Despite the efforts of my grandfather and his investigators, as well as those of the media and the Watergate commissions, the main questions about the scandal remain unanswered. It is not yet clear what prior knowledge Nixon had about the burglary, if any. Although the president has approved secret cash payments to the accused, it remains unknown whether he personally played a role in the fundraiser. In this regard, the extent to which HR Haldeman, the White House chief of staff, and Attorney General John Mitchell run illegal activities on a daily basis has not been revealed.
Such issues are, of course, analogous to those currently facing the committee on 6 January.
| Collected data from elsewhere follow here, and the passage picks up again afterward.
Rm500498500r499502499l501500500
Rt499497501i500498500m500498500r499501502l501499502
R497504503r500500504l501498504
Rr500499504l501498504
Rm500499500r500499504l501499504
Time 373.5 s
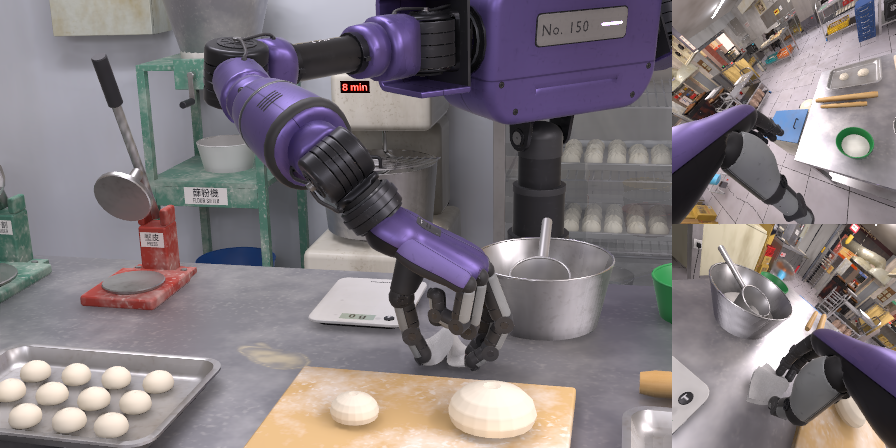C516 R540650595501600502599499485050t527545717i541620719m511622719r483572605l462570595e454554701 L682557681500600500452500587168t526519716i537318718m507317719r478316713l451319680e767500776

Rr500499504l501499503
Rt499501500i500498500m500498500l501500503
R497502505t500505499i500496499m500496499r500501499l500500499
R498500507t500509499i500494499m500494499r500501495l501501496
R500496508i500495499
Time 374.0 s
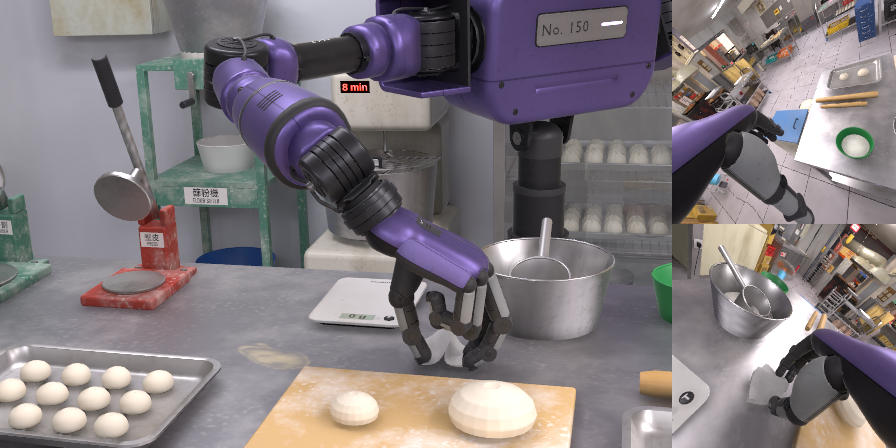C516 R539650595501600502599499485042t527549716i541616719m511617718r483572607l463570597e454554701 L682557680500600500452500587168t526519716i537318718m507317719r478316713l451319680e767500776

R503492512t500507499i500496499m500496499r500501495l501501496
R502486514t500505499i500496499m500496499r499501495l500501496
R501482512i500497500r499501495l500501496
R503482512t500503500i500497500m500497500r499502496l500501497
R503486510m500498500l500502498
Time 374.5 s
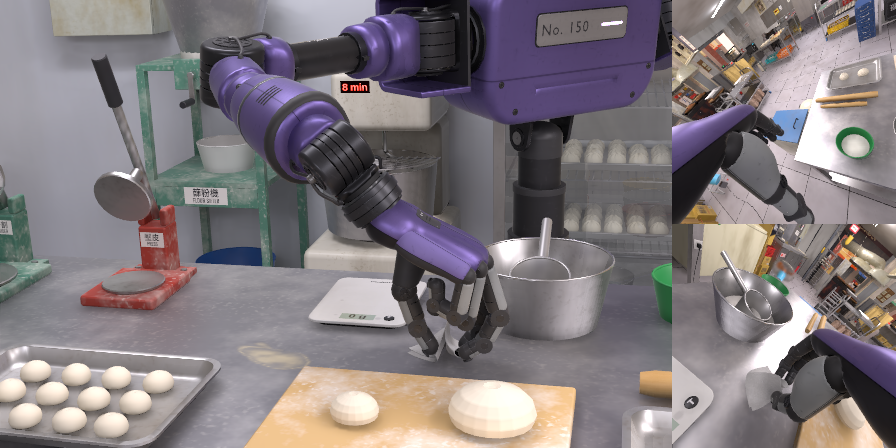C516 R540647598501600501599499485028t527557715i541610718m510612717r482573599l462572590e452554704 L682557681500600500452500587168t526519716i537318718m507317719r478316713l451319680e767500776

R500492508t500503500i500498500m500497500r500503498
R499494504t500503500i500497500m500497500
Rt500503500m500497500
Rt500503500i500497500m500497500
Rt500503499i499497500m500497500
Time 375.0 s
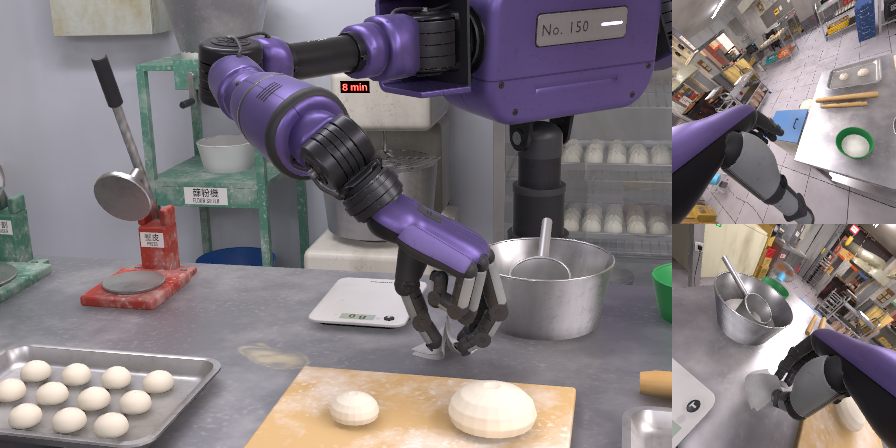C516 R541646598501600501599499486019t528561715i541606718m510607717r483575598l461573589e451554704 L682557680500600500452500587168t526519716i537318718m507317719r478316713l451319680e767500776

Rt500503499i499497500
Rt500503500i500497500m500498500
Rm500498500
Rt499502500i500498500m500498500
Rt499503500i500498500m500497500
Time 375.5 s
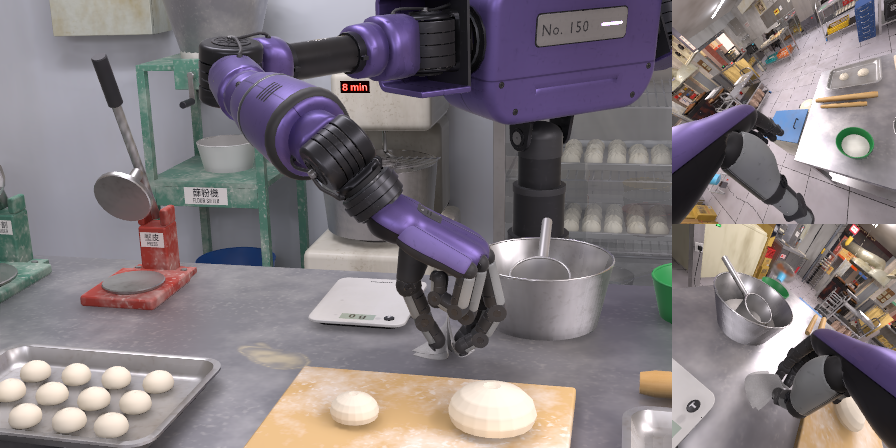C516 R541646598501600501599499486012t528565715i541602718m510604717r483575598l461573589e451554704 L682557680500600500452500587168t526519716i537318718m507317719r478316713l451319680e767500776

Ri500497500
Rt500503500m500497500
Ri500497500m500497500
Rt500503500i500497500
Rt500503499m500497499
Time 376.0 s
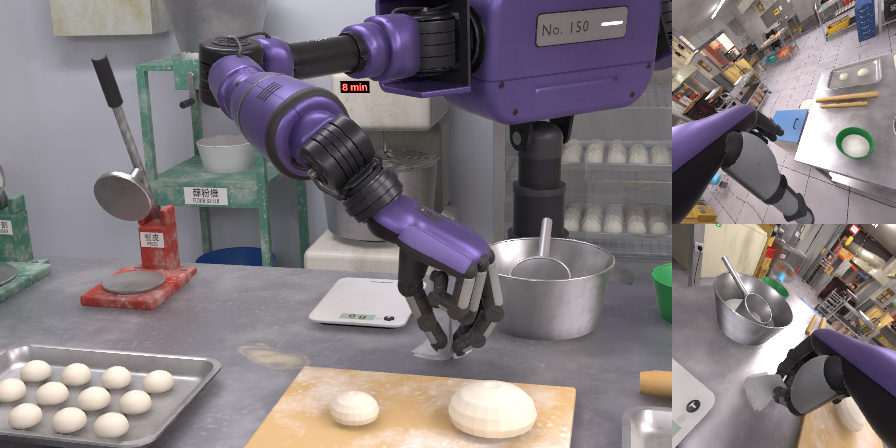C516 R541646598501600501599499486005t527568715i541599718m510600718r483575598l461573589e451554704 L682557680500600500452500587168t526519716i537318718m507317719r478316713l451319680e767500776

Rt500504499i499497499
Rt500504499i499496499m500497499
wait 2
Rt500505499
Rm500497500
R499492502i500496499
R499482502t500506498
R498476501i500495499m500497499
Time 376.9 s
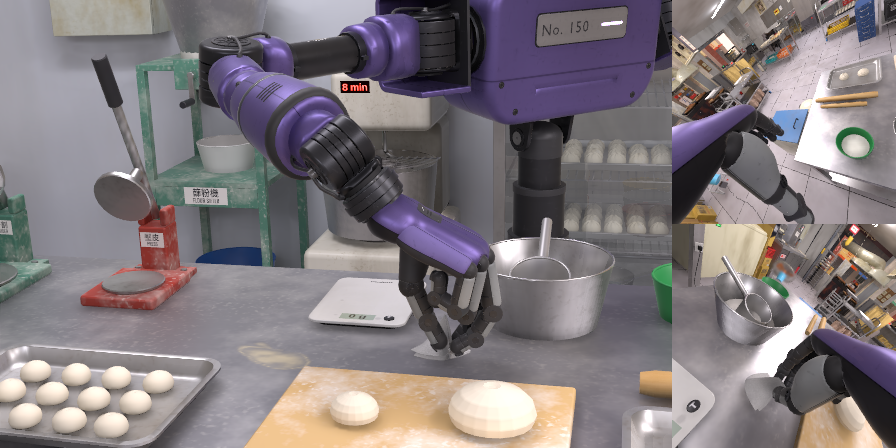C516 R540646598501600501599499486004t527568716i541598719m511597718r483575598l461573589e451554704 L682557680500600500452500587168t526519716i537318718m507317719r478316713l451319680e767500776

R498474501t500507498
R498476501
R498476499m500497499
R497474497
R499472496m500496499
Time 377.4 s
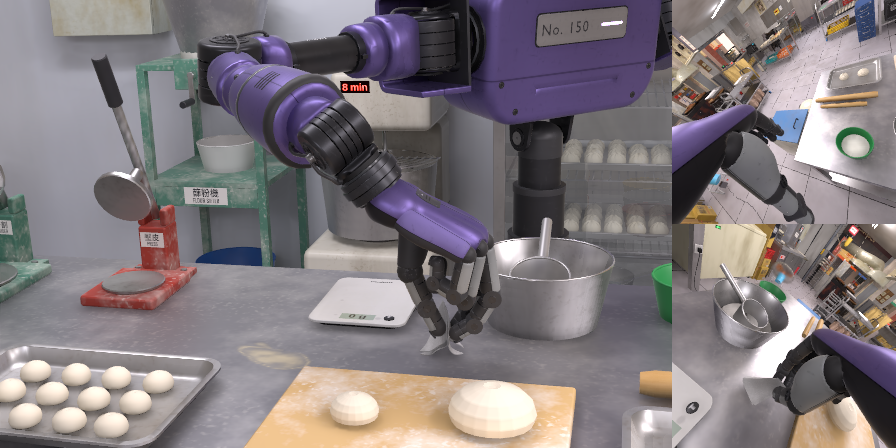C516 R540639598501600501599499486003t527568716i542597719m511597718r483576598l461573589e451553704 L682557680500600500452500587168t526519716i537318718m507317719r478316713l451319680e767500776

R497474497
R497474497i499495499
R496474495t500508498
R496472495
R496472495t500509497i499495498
Richard Ben-Veniste, one of my grandfather’s top deputies at the meeting, said he had been asked by the committee on January 6 to propose advice. “Jan. “It was a steroid massacre on Saturday night,” he said. “It was much more dangerous than we thought unthinkable: a coup d’etat when harsh rule replaced the rule of law. Nixon, for all his criminality and authoritarian sensibilities, had a sense of shame. “
The continuum, which stretches from Watergate to the present, has several ironies. During and after the Nixon scandals, inspections by the Congressional Executive were introduced, including the 1973 Military Powers Act and amendments to the Federal Election Campaign Act. These legislative initiatives have led to accusations of excessive action and counter-movement by some Republicans seeking to restore the executive branch.
One of them, a former Nixon aide in the White House named Dick Cheney, was elected to Congress four years after Nixon’s resignation. Mr. Cheney, of course, was vice president during the George W. Bush administration, and his daughter, Liz Cheney, was deputy chairman of the Jan. 6 commission that sharply criticized Mr. Trump as an abuser of the executive branch.
An additional irony after Nixon’s secret presidency was the impetus for greater transparency in government: more sunlight, less smoke-filled rooms. But this effort does not necessarily lead to more effective governance. To take a recent example, Conservatives in the House of Representatives, led by Marjorie Taylor Green, a far-right Georgian freshman born three months before Nixon’s resignation, used the power of legislative transparency as an argument to slow the House of Representatives program. the representatives, insisting on roll-call votes for everything in the legislative calendar.
During the rally, Deborah Ross, a North Carolina Democrat, mingled with guests as she recalled listening to Senate Watergate hearings at age 10 as she drove cross-country in her family’s van. Noting the coincidence of Watergate’s anniversary in the middle of the committee’s January 6 hearings, Ross said that “the obvious thing the two scandals have in common is that we are talking about two men who wanted to stay in power without meaning what. The irony is that Nixon would have won in 1972 anyway if he hadn’t been so paranoid about the Democrats.